When Robert Snr's two years in Rainy Lake were up, the Flaherty family moved on again, to the Burleigh Mine back near Lake of the Woods. Deciding their son needed some formal education, Susan and Robert Henry dispatched Robert Jnr to Upper Canada College in Toronto. The college was run with the rigid discipline of an English public school. It was intended to whip the boy into shape, but only made a square hole for a round peg. Robert Jnr soon contrived to get himself expelled, returning to Port Arthur (now Thunder Bay) on Lake Superior, where the Flaherty family were then living and enrolling in the local school. Even there Robert Jnr chafed against any kind of formal instruction, preferring instead to spend most of his time with the English mining engineer and adventurer, H. E. Knobel, who encouraged the boy's fiddle playing as well as his fantasies.

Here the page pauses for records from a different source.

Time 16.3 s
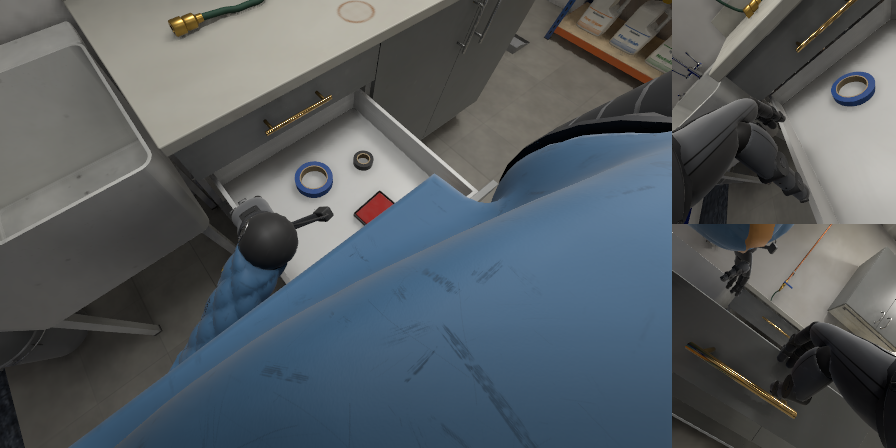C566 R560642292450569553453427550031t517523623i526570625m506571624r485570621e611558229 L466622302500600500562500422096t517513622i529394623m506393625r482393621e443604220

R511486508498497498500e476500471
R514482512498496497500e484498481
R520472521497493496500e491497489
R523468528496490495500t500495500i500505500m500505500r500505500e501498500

It was through Knobel that Flaherty first heard tell of Hudson Bay, a remote seaway bitten out of the eastern Canadian mainland. Knobel had been canoeing there and had stories to tell of the rapids he had paddled, the portages he had passed and the Indians and Inuit he had met on the way. The young Robert was so taken with Knobel's stories of adventure in remote places that, after a final and brief flirtation with book learning at Michigan College of Mines, he gave up formal education altogether and went north, into the woods to prospect for ore, hoping, one day, to travel as far as Hudson Bay. When, in 1910, Sir William Mackenzie asked him to lead an expedition to the Nastapokas, Robert Jnr felt his destiny calling. He did not hesitate.